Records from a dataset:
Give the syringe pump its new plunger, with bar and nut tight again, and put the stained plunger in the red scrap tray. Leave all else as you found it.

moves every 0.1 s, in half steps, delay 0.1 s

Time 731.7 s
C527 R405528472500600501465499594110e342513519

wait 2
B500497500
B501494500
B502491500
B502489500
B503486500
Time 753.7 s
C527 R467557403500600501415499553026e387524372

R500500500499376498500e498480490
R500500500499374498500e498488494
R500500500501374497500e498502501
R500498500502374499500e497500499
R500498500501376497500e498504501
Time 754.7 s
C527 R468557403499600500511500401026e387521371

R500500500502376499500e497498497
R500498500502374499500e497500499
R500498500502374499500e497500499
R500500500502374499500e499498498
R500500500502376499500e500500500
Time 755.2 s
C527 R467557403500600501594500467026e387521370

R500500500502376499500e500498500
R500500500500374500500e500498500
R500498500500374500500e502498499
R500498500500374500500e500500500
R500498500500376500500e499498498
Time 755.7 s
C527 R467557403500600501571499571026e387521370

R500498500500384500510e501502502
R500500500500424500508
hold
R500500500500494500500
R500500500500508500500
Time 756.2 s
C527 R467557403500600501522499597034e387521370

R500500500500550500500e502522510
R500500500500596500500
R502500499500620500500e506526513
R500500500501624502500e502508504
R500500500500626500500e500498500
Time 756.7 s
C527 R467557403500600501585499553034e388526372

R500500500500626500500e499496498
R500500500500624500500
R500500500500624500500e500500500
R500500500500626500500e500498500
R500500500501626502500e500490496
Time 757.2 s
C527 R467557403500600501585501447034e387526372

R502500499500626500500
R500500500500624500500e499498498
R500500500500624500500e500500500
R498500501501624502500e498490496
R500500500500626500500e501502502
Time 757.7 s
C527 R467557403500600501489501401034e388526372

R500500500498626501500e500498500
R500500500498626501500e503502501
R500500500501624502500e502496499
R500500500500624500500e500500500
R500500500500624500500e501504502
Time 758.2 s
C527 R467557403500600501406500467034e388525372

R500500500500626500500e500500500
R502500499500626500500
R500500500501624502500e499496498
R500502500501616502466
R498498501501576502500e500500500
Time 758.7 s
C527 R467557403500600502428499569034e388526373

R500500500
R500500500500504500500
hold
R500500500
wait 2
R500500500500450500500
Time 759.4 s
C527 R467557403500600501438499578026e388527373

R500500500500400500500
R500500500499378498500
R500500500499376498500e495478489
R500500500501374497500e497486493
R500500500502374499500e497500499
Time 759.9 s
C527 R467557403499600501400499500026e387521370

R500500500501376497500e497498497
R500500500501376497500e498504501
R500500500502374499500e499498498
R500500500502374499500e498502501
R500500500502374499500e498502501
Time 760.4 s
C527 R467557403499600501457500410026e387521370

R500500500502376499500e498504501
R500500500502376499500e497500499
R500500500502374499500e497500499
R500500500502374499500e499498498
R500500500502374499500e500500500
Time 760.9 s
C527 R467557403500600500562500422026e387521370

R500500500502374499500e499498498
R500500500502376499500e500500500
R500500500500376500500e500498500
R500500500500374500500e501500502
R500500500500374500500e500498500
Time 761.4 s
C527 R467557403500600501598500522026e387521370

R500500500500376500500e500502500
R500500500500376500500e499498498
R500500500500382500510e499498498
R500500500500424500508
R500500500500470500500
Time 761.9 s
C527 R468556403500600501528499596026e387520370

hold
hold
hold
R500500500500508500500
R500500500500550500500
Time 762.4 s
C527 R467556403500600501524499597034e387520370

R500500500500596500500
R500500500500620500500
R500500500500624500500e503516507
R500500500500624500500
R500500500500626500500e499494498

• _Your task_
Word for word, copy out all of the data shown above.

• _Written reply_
Give the syringe pump its new plunger, with bar and nut tight again, and put the stained plunger in the red scrap tray. Leave all else as you found it.

moves every 0.1 s, in half steps, delay 0.1 s

Time 731.7 s
C527 R405528472500600501465499594110e342513519

wait 2
B500497500
B501494500
B502491500
B502489500
B503486500
Time 753.7 s
C527 R467557403500600501415499553026e387524372

R500500500499376498500e498480490
R500500500499374498500e498488494
R500500500501374497500e498502501
R500498500502374499500e497500499
R500498500501376497500e498504501
Time 754.7 s
C527 R468557403499600500511500401026e387521371

R500500500502376499500e497498497
R500498500502374499500e497500499
R500498500502374499500e497500499
R500500500502374499500e499498498
R500500500502376499500e500500500
Time 755.2 s
C527 R467557403500600501594500467026e387521370

R500500500502376499500e500498500
R500500500500374500500e500498500
R500498500500374500500e502498499
R500498500500374500500e500500500
R500498500500376500500e499498498
Time 755.7 s
C527 R467557403500600501571499571026e387521370

R500498500500384500510e501502502
R500500500500424500508
hold
R500500500500494500500
R500500500500508500500
Time 756.2 s
C527 R467557403500600501522499597034e387521370

R500500500500550500500e502522510
R500500500500596500500
R502500499500620500500e506526513
R500500500501624502500e502508504
R500500500500626500500e500498500
Time 756.7 s
C527 R467557403500600501585499553034e388526372

R500500500500626500500e499496498
R500500500500624500500
R500500500500624500500e500500500
R500500500500626500500e500498500
R500500500501626502500e500490496
Time 757.2 s
C527 R467557403500600501585501447034e387526372

R502500499500626500500
R500500500500624500500e499498498
R500500500500624500500e500500500
R498500501501624502500e498490496
R500500500500626500500e501502502
Time 757.7 s
C527 R467557403500600501489501401034e388526372

R500500500498626501500e500498500
R500500500498626501500e503502501
R500500500501624502500e502496499
R500500500500624500500e500500500
R500500500500624500500e501504502
Time 758.2 s
C527 R467557403500600501406500467034e388525372

R500500500500626500500e500500500
R502500499500626500500
R500500500501624502500e499496498
R500502500501616502466
R498498501501576502500e500500500
Time 758.7 s
C527 R467557403500600502428499569034e388526373

R500500500
R500500500500504500500
hold
R500500500
wait 2
R500500500500450500500
Time 759.4 s
C527 R467557403500600501438499578026e388527373

R500500500500400500500
R500500500499378498500
R500500500499376498500e495478489
R500500500501374497500e497486493
R500500500502374499500e497500499
Time 759.9 s
C527 R467557403499600501400499500026e387521370

R500500500501376497500e497498497
R500500500501376497500e498504501
R500500500502374499500e499498498
R500500500502374499500e498502501
R500500500502374499500e498502501
Time 760.4 s
C527 R467557403499600501457500410026e387521370

R500500500502376499500e498504501
R500500500502376499500e497500499
R500500500502374499500e497500499
R500500500502374499500e499498498
R500500500502374499500e500500500
Time 760.9 s
C527 R467557403500600500562500422026e387521370

R500500500502374499500e499498498
R500500500502376499500e500500500
R500500500500376500500e500498500
R500500500500374500500e501500502
R500500500500374500500e500498500
Time 761.4 s
C527 R467557403500600501598500522026e387521370

R500500500500376500500e500502500
R500500500500376500500e499498498
R500500500500382500510e499498498
R500500500500424500508
R500500500500470500500
Time 761.9 s
C527 R468556403500600501528499596026e387520370

hold
hold
hold
R500500500500508500500
R500500500500550500500
Time 762.4 s
C527 R467556403500600501524499597034e387520370

R500500500500596500500
R500500500500620500500
R500500500500624500500e503516507
R500500500500624500500
R500500500500626500500e499494498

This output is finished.